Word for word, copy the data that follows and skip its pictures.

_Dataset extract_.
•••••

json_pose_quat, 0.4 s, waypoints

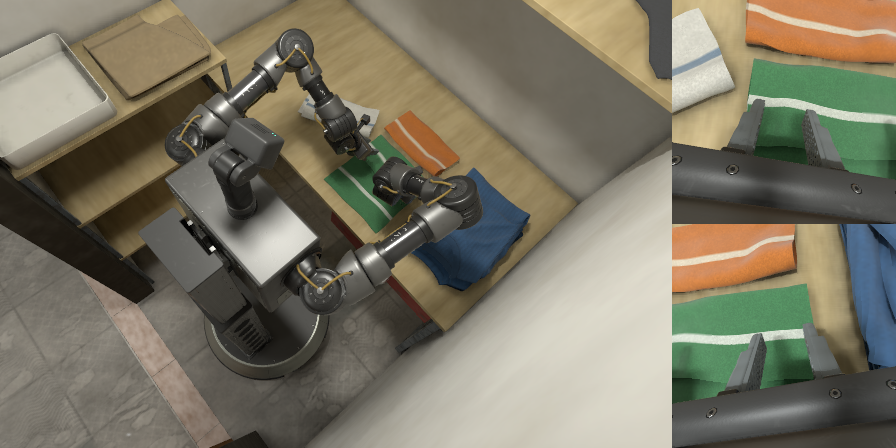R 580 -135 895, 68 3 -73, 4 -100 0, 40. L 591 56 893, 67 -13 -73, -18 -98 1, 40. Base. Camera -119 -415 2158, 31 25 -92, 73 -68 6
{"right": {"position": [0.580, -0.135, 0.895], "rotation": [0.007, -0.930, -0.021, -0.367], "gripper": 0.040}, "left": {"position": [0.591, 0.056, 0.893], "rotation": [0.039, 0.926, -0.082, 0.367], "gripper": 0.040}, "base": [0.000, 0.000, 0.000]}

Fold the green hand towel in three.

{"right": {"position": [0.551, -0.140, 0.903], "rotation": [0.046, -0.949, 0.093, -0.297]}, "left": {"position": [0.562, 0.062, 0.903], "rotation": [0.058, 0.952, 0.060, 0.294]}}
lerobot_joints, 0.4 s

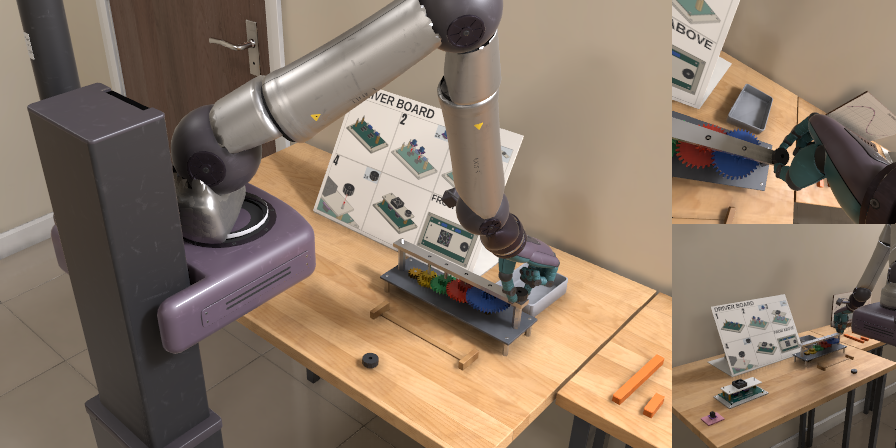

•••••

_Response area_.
json_pose_quat, 0.4 s, waypoints

R 580 -135 895, 68 3 -73, 4 -100 0, 40. L 591 56 893, 67 -13 -73, -18 -98 1, 40. Base. Camera -119 -415 2158, 31 25 -92, 73 -68 6
{"right": {"position": [0.580, -0.135, 0.895], "rotation": [0.007, -0.930, -0.021, -0.367], "gripper": 0.040}, "left": {"position": [0.591, 0.056, 0.893], "rotation": [0.039, 0.926, -0.082, 0.367], "gripper": 0.040}, "base": [0.000, 0.000, 0.000]}

Fold the green hand towel in three.

{"right": {"position": [0.551, -0.140, 0.903], "rotation": [0.046, -0.949, 0.093, -0.297]}, "left": {"position": [0.562, 0.062, 0.903], "rotation": [0.058, 0.952, 0.060, 0.294]}}
lerobot_joints, 0.4 s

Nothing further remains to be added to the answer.